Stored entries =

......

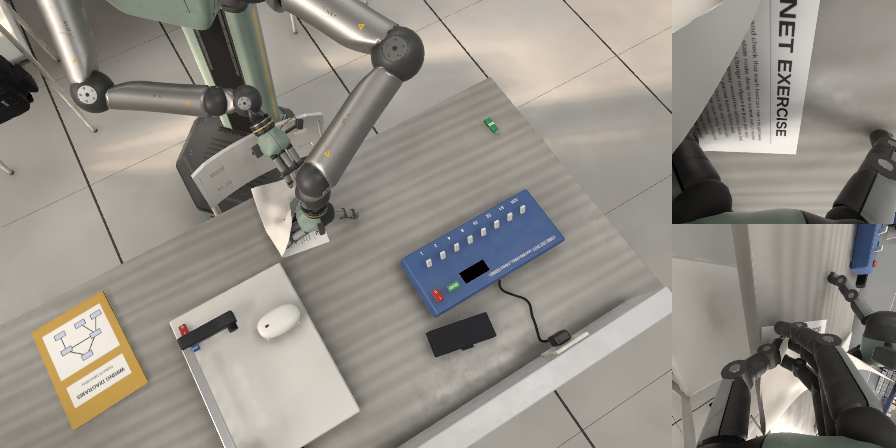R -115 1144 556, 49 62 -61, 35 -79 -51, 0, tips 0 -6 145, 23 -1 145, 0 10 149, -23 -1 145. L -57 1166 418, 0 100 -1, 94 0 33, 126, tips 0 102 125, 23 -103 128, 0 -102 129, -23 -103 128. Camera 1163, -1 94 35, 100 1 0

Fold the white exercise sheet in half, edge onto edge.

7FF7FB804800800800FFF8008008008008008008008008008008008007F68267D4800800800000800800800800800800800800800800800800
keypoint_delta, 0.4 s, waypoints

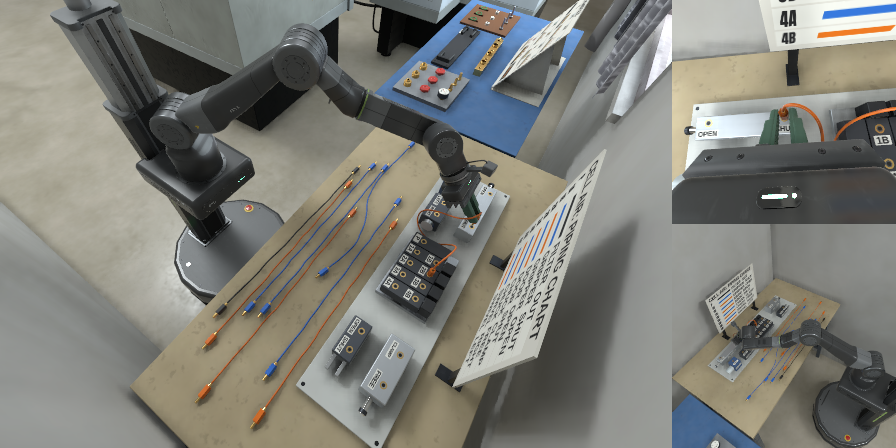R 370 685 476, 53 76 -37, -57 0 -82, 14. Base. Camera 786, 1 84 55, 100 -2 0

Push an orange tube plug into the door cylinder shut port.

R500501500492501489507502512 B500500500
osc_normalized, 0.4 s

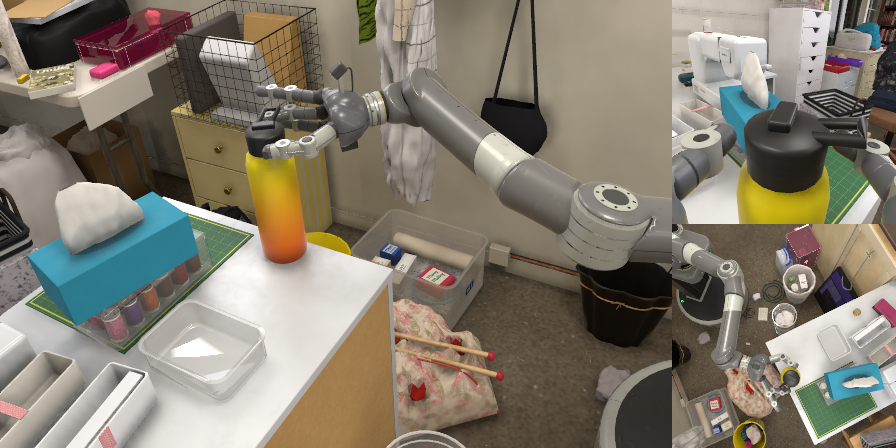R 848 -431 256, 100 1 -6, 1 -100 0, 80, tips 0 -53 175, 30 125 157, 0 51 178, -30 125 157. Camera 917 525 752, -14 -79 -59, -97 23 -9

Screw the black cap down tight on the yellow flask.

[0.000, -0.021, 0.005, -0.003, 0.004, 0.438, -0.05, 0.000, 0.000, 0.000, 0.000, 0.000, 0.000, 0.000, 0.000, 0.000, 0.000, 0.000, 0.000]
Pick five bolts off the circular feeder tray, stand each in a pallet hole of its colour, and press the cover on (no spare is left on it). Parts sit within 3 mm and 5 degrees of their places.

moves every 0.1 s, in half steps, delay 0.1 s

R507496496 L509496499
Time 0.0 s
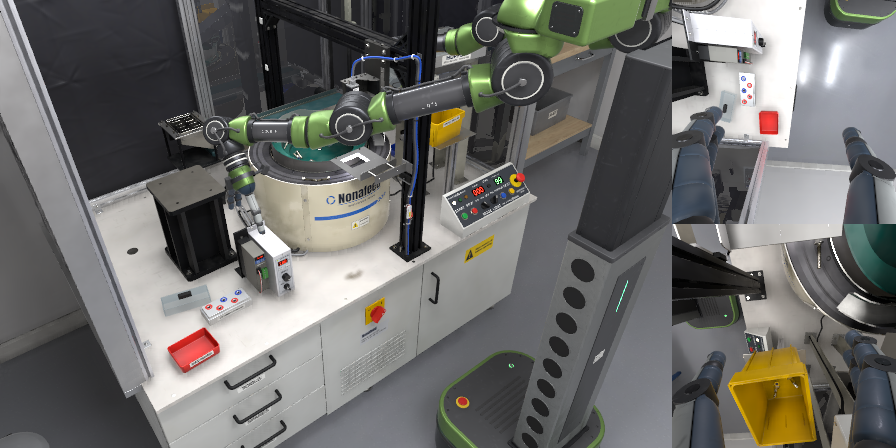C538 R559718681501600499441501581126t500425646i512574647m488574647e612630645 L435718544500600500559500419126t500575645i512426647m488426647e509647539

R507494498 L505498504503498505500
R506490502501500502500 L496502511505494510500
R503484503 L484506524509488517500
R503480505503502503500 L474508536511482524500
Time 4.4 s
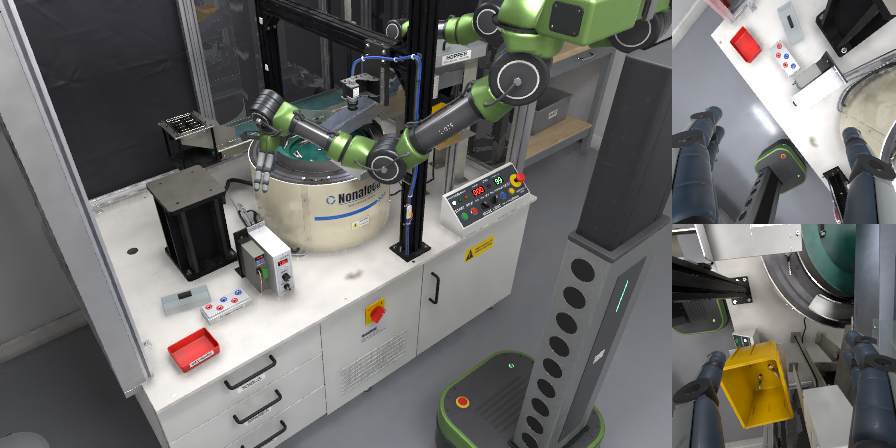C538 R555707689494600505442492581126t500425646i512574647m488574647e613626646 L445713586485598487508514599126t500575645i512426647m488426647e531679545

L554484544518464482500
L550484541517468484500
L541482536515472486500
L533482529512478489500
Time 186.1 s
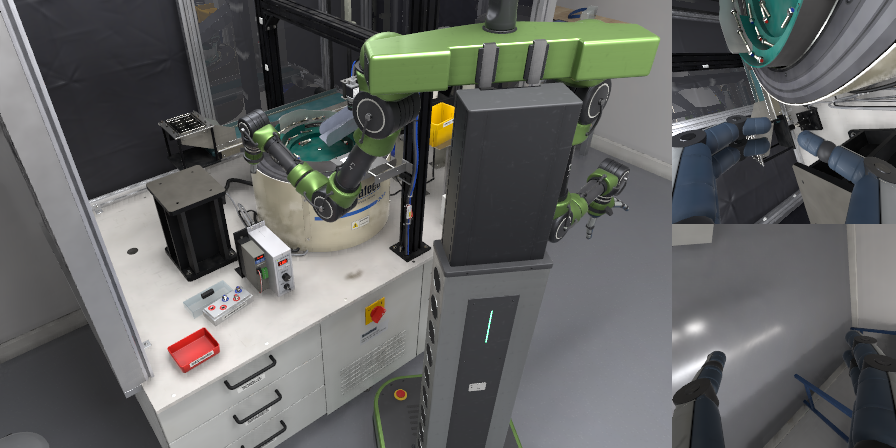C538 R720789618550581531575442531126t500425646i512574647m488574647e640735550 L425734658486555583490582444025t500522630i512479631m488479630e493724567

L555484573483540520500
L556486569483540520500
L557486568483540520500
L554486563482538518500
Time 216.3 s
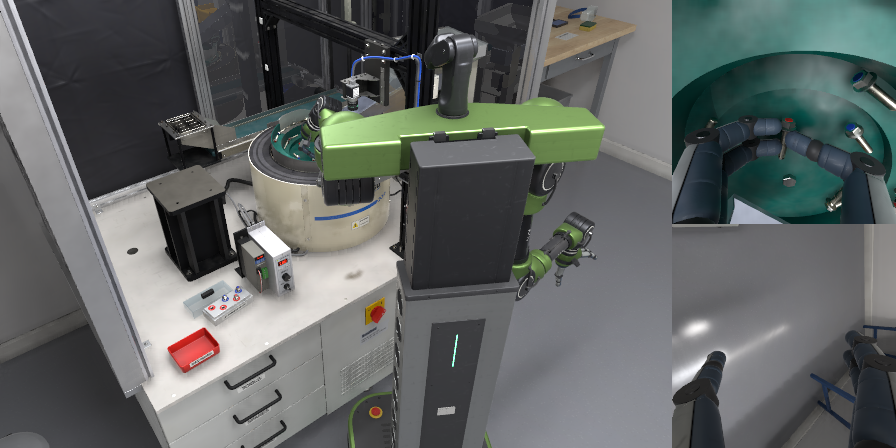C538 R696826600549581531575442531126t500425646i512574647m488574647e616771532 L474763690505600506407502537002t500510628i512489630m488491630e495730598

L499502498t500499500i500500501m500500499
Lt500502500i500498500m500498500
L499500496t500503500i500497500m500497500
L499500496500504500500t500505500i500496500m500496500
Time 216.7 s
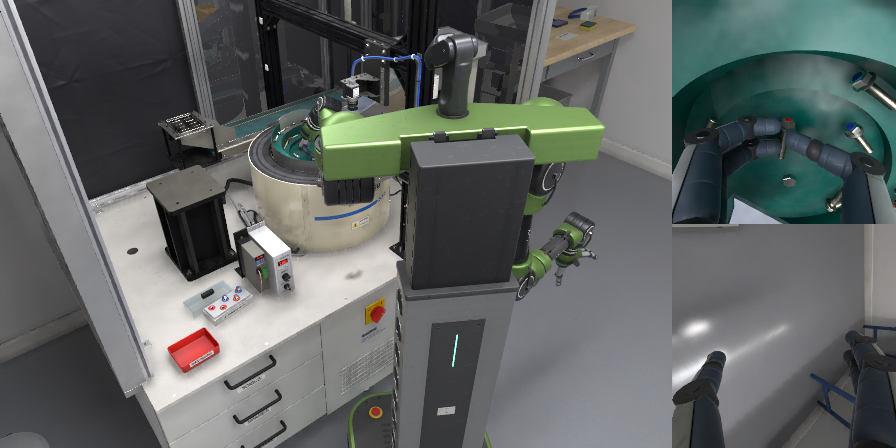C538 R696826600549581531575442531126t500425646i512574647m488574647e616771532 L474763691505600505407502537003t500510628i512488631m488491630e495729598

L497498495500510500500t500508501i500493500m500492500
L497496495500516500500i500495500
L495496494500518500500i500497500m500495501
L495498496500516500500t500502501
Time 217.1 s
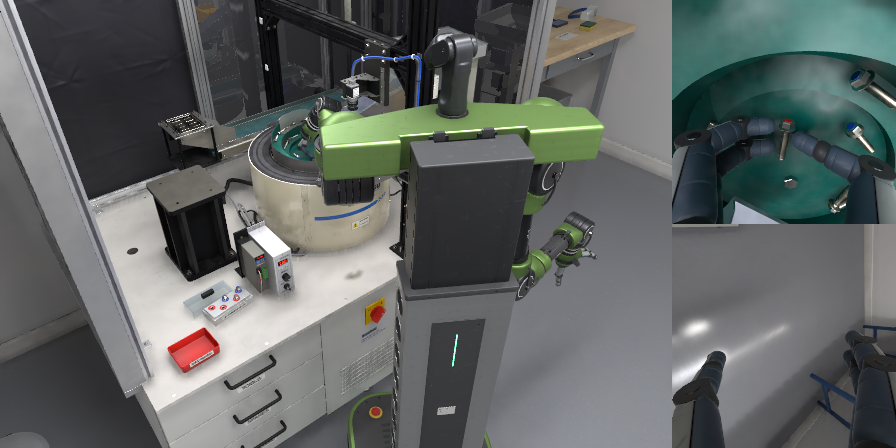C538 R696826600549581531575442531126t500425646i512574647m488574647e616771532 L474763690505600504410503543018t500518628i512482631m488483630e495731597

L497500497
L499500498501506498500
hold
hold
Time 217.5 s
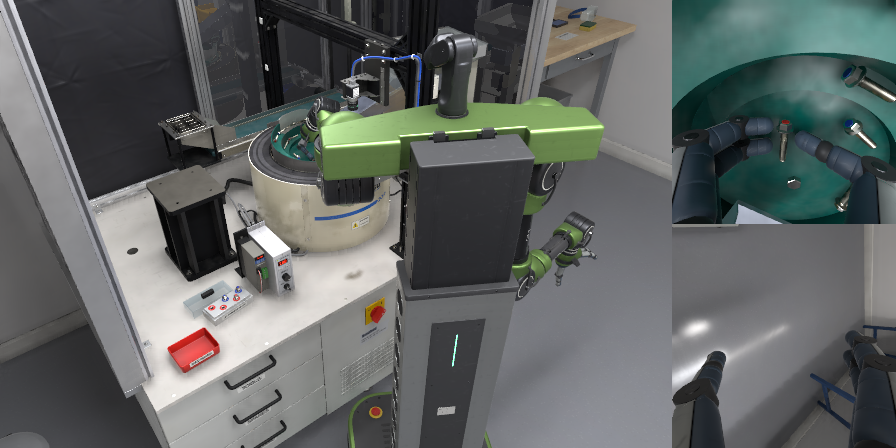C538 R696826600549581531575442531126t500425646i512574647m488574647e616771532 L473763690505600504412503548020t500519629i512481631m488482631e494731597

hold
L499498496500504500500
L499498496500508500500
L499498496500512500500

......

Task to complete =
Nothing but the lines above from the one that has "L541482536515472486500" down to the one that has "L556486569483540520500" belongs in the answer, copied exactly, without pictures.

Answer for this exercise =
L541482536515472486500
L533482529512478489500
Time 186.1 s
C538 R720789618550581531575442531126t500425646i512574647m488574647e640735550 L425734658486555583490582444025t500522630i512479631m488479630e493724567

L555484573483540520500
L556486569483540520500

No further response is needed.